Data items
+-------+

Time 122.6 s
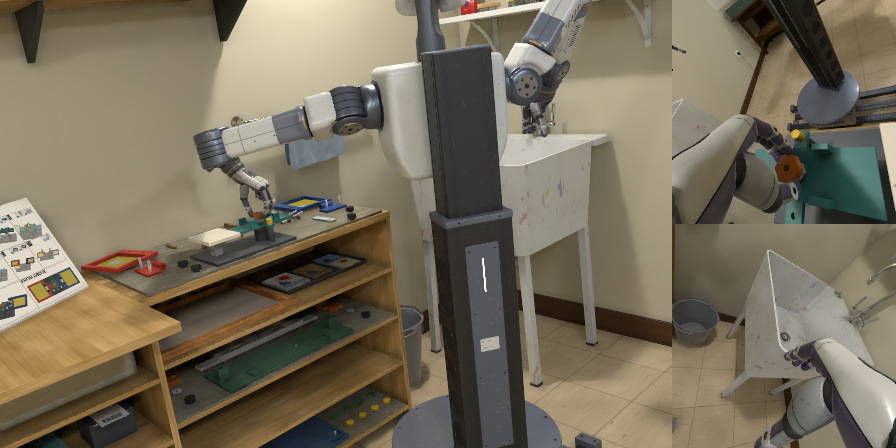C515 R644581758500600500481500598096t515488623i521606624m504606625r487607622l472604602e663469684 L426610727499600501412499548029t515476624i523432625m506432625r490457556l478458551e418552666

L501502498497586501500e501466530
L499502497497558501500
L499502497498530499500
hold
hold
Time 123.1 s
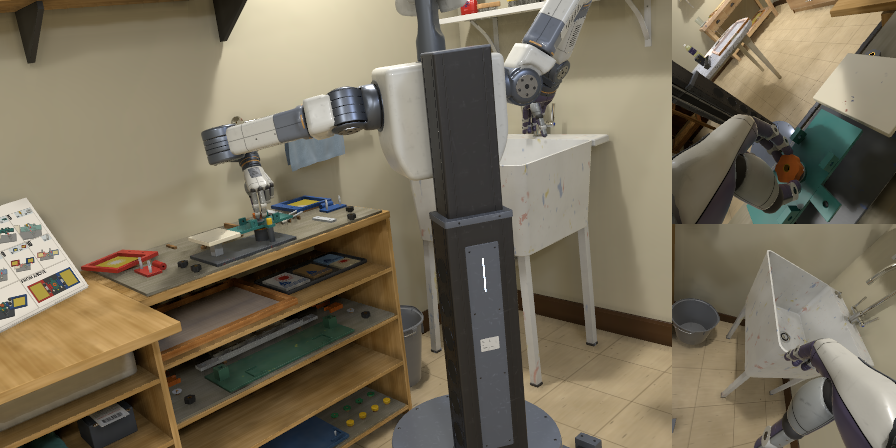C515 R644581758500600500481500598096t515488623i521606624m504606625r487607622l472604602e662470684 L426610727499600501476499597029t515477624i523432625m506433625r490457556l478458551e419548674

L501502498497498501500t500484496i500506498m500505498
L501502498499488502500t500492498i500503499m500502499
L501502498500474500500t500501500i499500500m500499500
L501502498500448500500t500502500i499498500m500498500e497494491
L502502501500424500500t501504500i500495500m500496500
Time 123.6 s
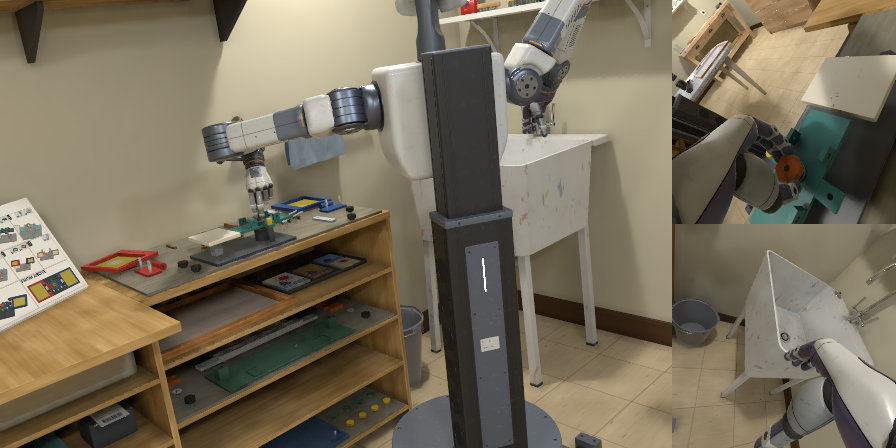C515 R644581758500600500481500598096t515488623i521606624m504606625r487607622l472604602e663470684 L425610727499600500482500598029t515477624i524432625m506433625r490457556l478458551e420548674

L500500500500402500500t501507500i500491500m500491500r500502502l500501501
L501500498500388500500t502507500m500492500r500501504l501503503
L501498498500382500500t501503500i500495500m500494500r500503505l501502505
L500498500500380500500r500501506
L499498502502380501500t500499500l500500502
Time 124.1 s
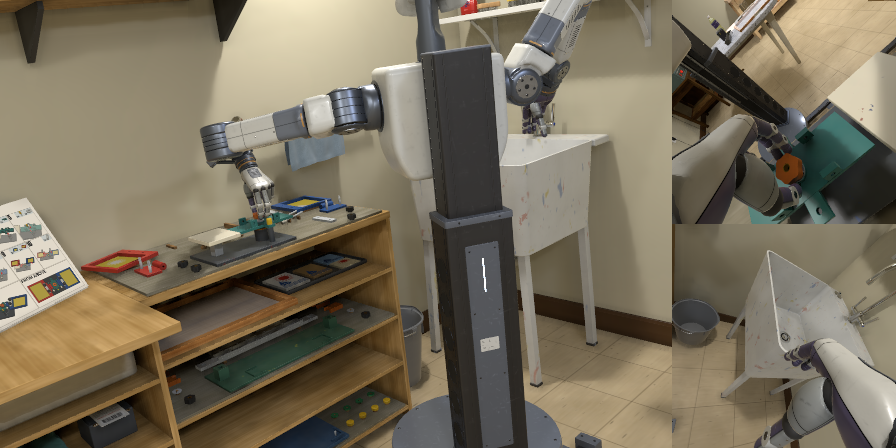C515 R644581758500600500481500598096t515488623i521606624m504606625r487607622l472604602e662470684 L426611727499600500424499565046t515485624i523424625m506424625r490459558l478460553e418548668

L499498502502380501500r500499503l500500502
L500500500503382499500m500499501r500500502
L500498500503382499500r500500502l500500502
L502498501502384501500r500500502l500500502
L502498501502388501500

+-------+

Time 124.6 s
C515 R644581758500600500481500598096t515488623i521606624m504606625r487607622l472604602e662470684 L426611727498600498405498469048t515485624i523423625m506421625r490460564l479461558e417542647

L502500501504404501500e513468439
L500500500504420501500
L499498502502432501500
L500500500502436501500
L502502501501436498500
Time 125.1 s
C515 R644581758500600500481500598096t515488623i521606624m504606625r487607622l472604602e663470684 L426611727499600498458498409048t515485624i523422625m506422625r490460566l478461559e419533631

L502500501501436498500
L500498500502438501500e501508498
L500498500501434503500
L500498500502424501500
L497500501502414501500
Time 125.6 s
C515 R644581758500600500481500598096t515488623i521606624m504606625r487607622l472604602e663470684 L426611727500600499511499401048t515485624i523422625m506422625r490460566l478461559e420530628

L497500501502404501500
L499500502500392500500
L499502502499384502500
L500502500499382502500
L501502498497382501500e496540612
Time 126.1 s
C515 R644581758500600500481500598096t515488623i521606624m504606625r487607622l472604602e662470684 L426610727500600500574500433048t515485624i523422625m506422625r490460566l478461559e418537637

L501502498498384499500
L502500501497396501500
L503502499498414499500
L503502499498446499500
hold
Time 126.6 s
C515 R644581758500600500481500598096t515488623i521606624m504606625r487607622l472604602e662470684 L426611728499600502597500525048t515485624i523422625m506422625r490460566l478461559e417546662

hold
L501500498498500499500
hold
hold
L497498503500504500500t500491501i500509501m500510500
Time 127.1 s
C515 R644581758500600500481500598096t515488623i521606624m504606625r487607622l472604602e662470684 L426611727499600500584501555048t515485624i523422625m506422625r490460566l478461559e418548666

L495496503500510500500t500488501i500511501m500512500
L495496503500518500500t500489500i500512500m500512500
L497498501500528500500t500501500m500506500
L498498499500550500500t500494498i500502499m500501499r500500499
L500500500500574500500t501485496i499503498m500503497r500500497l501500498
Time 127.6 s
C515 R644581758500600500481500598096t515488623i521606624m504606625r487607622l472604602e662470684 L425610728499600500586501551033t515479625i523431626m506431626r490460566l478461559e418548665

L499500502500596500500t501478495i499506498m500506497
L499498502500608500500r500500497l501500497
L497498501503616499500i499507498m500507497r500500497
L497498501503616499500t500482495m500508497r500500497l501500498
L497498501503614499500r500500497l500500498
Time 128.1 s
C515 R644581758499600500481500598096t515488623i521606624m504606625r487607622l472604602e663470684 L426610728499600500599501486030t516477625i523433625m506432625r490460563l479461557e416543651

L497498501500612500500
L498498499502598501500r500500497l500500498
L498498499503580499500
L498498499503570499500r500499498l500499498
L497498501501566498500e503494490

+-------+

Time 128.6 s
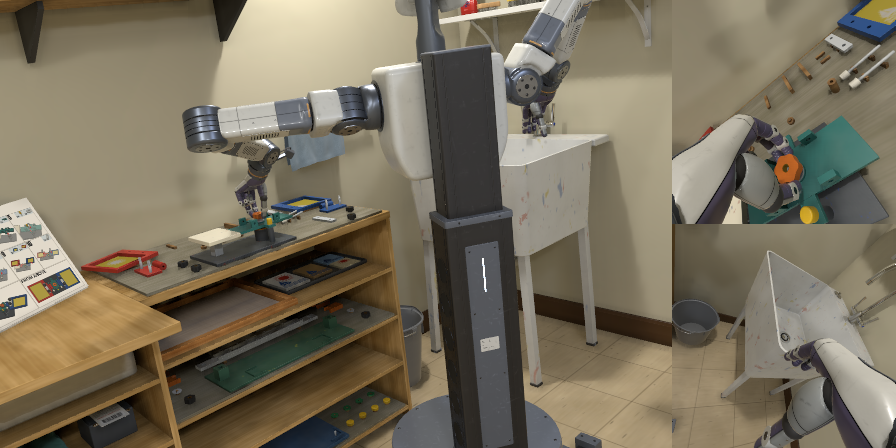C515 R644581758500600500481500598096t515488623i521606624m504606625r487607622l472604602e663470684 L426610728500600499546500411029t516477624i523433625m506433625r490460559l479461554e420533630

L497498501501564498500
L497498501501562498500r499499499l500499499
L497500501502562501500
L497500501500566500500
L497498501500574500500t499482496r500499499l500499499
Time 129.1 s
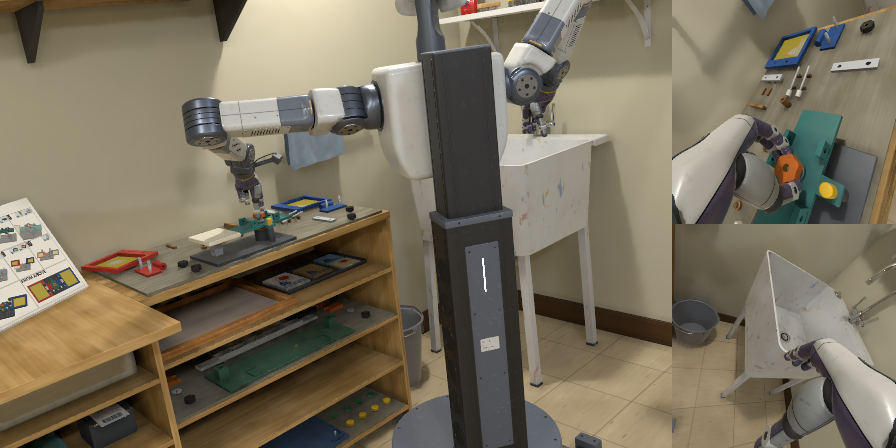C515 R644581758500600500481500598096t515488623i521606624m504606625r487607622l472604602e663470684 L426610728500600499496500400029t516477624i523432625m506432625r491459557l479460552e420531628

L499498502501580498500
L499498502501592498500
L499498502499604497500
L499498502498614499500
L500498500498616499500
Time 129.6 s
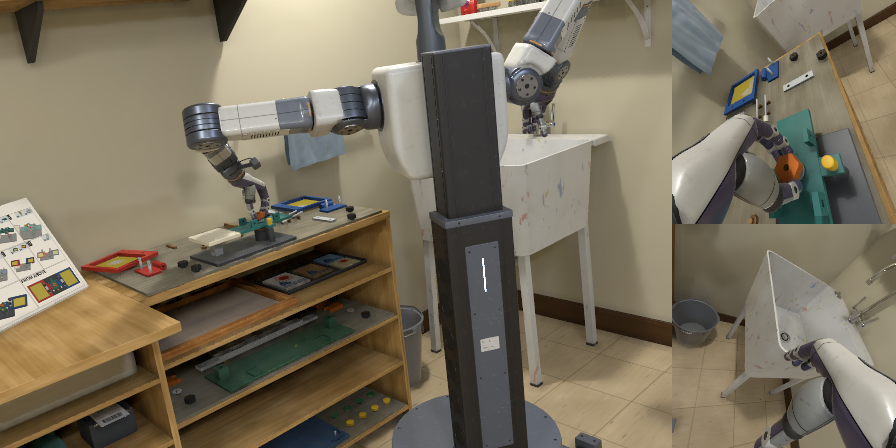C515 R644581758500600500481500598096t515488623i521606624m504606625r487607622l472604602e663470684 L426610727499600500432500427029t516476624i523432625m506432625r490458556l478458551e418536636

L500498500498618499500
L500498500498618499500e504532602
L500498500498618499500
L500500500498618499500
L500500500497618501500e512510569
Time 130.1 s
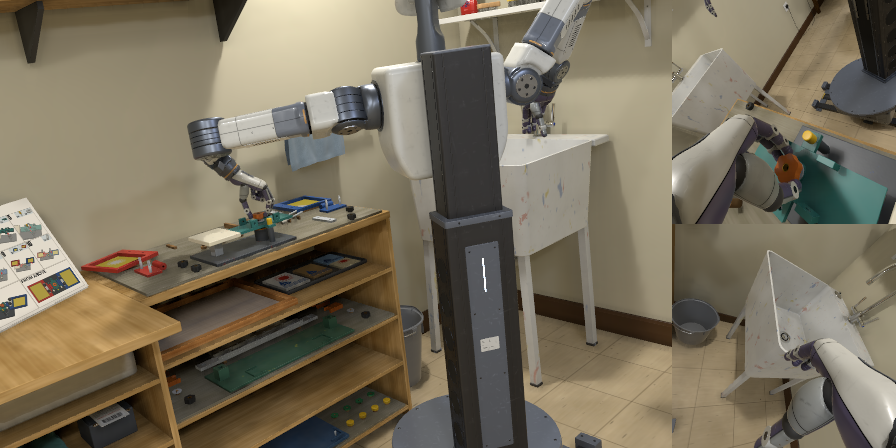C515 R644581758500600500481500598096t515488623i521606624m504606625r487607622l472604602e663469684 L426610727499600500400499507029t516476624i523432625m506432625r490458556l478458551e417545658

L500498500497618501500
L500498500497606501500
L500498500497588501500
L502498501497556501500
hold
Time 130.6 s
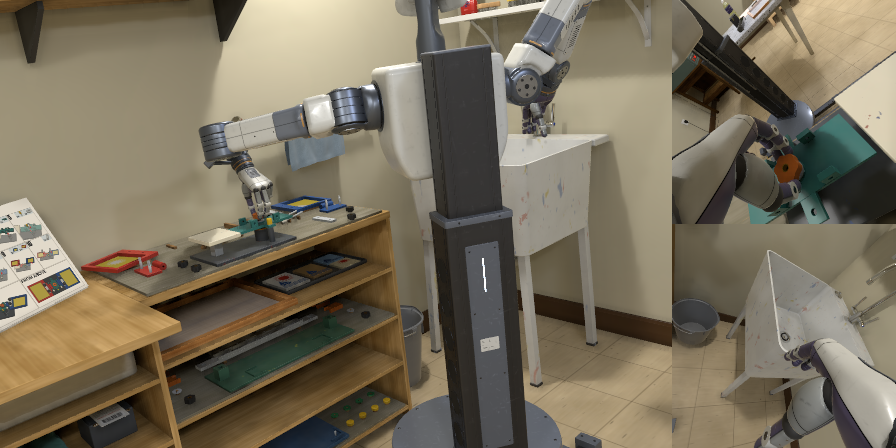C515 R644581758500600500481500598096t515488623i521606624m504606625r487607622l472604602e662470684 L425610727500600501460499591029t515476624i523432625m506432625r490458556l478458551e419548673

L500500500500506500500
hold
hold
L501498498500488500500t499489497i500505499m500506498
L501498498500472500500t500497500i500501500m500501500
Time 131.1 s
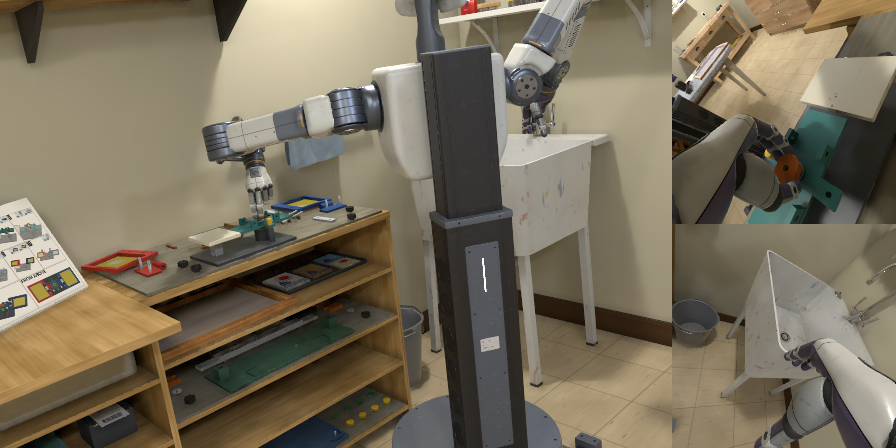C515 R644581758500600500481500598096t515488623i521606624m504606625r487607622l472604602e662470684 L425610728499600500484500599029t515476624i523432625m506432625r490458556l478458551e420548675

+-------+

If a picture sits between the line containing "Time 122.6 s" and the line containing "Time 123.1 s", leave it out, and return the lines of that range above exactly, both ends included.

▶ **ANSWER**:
Time 122.6 s
C515 R644581758500600500481500598096t515488623i521606624m504606625r487607622l472604602e663469684 L426610727499600501412499548029t515476624i523432625m506432625r490457556l478458551e418552666

L501502498497586501500e501466530
L499502497497558501500
L499502497498530499500
hold
hold
Time 123.1 s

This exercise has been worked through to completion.